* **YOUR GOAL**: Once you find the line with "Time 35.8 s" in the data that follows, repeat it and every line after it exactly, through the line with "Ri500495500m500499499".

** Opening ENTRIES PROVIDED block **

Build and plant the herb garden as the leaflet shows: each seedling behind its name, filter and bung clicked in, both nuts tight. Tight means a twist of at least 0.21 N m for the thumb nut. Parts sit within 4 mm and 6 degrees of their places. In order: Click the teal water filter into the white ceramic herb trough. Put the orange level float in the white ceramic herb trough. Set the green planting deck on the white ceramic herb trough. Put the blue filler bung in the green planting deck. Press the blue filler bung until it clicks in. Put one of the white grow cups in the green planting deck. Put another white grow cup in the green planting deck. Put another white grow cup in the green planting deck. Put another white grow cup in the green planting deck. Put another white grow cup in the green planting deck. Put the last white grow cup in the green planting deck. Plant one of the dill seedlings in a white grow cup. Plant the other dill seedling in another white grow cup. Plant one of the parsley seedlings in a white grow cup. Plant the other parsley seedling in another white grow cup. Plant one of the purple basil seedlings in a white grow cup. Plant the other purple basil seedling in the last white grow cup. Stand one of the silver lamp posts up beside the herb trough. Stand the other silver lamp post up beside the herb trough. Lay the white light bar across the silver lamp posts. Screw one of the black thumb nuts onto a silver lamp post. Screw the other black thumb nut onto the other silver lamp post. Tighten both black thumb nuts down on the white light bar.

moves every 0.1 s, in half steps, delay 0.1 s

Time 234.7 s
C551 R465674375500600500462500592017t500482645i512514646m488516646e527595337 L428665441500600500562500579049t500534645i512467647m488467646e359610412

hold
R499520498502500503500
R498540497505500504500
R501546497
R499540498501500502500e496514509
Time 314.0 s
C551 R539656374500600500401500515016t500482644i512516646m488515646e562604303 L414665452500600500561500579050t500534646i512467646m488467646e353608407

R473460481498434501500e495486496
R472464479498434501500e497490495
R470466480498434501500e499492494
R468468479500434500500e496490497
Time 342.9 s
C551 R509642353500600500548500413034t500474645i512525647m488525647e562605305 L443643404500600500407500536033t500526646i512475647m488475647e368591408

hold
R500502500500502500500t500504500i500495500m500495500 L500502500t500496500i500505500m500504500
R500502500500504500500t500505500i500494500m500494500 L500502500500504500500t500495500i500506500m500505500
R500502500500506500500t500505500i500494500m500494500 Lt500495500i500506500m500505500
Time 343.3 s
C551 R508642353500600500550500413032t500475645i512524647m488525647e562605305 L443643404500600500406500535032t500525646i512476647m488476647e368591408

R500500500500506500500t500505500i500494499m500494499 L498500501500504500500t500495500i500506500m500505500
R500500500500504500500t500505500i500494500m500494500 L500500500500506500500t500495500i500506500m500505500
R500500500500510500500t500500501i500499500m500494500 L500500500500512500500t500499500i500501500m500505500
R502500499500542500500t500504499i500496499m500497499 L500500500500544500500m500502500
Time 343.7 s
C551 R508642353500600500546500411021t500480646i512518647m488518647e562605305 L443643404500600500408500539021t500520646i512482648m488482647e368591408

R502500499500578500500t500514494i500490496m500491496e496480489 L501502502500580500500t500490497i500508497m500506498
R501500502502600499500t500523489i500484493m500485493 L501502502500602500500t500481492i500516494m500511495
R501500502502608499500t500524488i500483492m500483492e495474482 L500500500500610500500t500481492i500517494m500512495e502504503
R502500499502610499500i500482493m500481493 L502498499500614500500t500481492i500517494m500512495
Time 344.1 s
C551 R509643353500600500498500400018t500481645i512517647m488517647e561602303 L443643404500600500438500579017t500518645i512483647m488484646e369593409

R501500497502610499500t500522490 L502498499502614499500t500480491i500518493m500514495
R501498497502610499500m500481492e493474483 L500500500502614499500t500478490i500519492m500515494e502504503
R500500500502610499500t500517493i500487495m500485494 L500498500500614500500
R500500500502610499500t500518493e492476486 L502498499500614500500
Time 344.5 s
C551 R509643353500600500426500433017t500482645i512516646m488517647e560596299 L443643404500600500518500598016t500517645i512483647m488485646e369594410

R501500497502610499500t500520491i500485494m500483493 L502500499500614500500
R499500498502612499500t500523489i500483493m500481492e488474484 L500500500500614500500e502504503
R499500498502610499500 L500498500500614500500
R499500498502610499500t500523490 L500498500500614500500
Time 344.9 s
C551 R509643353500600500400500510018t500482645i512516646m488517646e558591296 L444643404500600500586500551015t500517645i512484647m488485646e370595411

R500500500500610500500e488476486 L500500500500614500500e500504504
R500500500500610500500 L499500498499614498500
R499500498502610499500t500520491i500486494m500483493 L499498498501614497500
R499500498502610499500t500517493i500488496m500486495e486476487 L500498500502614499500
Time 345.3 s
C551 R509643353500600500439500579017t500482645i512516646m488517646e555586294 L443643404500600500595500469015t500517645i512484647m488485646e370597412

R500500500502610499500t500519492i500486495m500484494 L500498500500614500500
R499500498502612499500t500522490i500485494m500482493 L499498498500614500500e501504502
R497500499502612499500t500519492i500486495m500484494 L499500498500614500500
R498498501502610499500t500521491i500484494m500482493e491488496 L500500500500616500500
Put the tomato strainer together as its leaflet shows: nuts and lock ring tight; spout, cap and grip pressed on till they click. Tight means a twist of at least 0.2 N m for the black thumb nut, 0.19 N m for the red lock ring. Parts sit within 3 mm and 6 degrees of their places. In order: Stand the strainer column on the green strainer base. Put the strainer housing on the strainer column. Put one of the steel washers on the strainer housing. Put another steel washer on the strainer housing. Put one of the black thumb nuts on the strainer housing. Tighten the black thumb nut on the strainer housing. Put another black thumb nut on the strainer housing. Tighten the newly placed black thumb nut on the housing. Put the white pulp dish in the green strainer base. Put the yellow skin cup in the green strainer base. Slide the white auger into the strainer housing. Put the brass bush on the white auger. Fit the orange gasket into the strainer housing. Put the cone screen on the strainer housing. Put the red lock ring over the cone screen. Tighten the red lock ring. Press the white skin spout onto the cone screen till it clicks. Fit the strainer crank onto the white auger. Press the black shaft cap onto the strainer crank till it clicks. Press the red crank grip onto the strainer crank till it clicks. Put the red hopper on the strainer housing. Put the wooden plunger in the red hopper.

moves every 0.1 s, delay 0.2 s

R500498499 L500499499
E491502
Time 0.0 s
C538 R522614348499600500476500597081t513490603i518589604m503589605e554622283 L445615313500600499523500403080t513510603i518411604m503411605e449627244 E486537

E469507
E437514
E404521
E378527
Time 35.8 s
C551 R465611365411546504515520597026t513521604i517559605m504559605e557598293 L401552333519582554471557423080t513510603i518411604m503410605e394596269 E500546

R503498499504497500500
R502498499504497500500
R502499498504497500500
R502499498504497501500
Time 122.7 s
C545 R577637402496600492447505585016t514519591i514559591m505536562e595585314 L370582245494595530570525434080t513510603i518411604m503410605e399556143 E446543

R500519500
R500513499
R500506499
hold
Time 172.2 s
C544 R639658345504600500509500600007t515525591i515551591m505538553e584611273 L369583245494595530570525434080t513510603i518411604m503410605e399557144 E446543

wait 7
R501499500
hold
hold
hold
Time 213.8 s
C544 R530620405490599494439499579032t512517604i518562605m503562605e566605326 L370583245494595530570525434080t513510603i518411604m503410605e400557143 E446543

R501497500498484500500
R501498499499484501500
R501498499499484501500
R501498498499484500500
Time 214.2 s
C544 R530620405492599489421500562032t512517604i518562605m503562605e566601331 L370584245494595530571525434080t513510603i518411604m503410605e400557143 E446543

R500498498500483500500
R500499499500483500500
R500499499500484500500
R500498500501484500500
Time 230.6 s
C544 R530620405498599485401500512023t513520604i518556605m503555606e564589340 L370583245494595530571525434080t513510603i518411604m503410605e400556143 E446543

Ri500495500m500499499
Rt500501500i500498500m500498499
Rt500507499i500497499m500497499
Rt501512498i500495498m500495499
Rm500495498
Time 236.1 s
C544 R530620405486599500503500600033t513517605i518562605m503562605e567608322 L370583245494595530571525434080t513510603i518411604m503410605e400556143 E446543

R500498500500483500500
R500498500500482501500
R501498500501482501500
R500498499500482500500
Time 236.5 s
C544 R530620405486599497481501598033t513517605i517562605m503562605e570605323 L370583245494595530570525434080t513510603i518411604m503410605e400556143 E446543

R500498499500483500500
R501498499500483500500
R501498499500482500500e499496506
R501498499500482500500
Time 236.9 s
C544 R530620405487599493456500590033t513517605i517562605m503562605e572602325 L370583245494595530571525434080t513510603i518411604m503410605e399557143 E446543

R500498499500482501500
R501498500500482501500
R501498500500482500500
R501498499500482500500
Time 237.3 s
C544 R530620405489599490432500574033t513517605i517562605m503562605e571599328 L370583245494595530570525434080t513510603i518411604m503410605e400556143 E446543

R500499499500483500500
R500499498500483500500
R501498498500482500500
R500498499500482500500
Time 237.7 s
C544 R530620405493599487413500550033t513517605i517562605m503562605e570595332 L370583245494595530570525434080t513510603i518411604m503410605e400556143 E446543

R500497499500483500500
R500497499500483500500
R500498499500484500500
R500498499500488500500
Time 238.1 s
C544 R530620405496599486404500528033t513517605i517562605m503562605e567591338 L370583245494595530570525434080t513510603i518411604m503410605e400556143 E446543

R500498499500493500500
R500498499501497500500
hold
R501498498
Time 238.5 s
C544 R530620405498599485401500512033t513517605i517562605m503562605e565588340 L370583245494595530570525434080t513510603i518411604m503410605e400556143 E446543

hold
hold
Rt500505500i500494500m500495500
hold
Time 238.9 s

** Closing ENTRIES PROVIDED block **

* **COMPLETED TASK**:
Time 35.8 s
C551 R465611365411546504515520597026t513521604i517559605m504559605e557598293 L401552333519582554471557423080t513510603i518411604m503410605e394596269 E500546

R503498499504497500500
R502498499504497500500
R502499498504497500500
R502499498504497501500
Time 122.7 s
C545 R577637402496600492447505585016t514519591i514559591m505536562e595585314 L370582245494595530570525434080t513510603i518411604m503410605e399556143 E446543

R500519500
R500513499
R500506499
hold
Time 172.2 s
C544 R639658345504600500509500600007t515525591i515551591m505538553e584611273 L369583245494595530570525434080t513510603i518411604m503410605e399557144 E446543

wait 7
R501499500
hold
hold
hold
Time 213.8 s
C544 R530620405490599494439499579032t512517604i518562605m503562605e566605326 L370583245494595530570525434080t513510603i518411604m503410605e400557143 E446543

R501497500498484500500
R501498499499484501500
R501498499499484501500
R501498498499484500500
Time 214.2 s
C544 R530620405492599489421500562032t512517604i518562605m503562605e566601331 L370584245494595530571525434080t513510603i518411604m503410605e400557143 E446543

R500498498500483500500
R500499499500483500500
R500499499500484500500
R500498500501484500500
Time 230.6 s
C544 R530620405498599485401500512023t513520604i518556605m503555606e564589340 L370583245494595530571525434080t513510603i518411604m503410605e400556143 E446543

Ri500495500m500499499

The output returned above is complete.